可以想像,只(重音)娶了4個妻子的本·拉登,以謙遜、清苦、禁慾的做派,迅速吸引了一大批沙特追隨者。
這些人也多半和他一樣,經歷了物質的快速飽和與內心的極度空虛。在家族的賓士轎車上,他們做著同一個戰死沙漠的美夢。
「幸運」亦或「不幸」,這樣的美夢很快就有了實現機會。
蘇聯「異教徒」在阿富汗耀武揚威
1979年,蘇聯入侵阿富汗。
尚且沒有聽說過這個國家的本·拉登,立馬為當地聖戰者慷慨解囊,甚至不顧母親大人反對,親自帶領一小撮阿拉伯人跑去阿富汗戰地。
然而,這伙不知人間疾苦為何物的富家子弟幾乎沒有任何戰鬥能力。
本·拉登的隊伍,雖然手無縛雞之力,卻看不上阿富汗人打了就跑的游擊戰策略。他們的目標是駐守營地,步步為營。
基地組織的雛形在那時或許已經形成。
沉浸在英雄美夢中,本·拉登根本沒注意到,與自己並肩備戰的扎瓦西里聖戰者,已經開始操縱自己了。後者總是陪伴在文弱的沙特少爺身邊,看似是保護,實際上是為了隔離他原有的兄弟,達到洗腦目的。
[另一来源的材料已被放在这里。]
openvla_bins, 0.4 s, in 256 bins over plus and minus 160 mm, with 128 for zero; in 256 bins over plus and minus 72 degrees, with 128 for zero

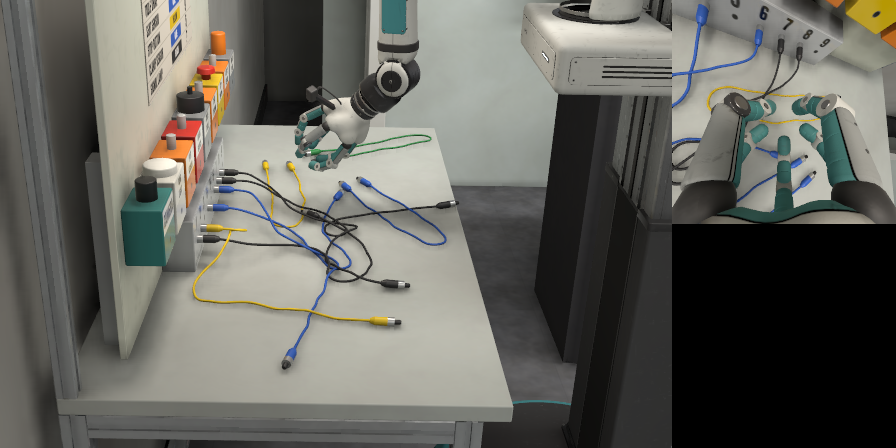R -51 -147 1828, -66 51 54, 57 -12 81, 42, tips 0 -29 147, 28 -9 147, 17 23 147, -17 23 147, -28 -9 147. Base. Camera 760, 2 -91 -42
幾個月過去,阿拉伯人一槍未開,到了第六個月,本·拉登的手下人終於坐不住了。
他們蠢蠢欲動,終於向阿富汗政府軍的一個駐地發起騷擾。不成想自己動靜太大,被對方一名士兵率先發現。
後者只拎一把機槍出去應戰,三下兩下就把本·拉登一夥120人的隊伍嚇退了……
我能怎麼辦,我也很無奈啊
除了不會打仗,每周都要齋戒兩天的本·拉登身體也很差。據說,他每次作戰前都會生病。在和蘇聯軍隊最後一次交火前,只分到了三個檸檬的本·拉登還未出動,就暈在了壕坑裡。但他對此有另一番解讀——
「雖然身處炮火轟擊之下,我心裡卻極為平靜——後來我睡著了。」
本·拉登最大的優勢,就是太能吹牛逼了,口才極好,和讓人無法不信的無辜美顏。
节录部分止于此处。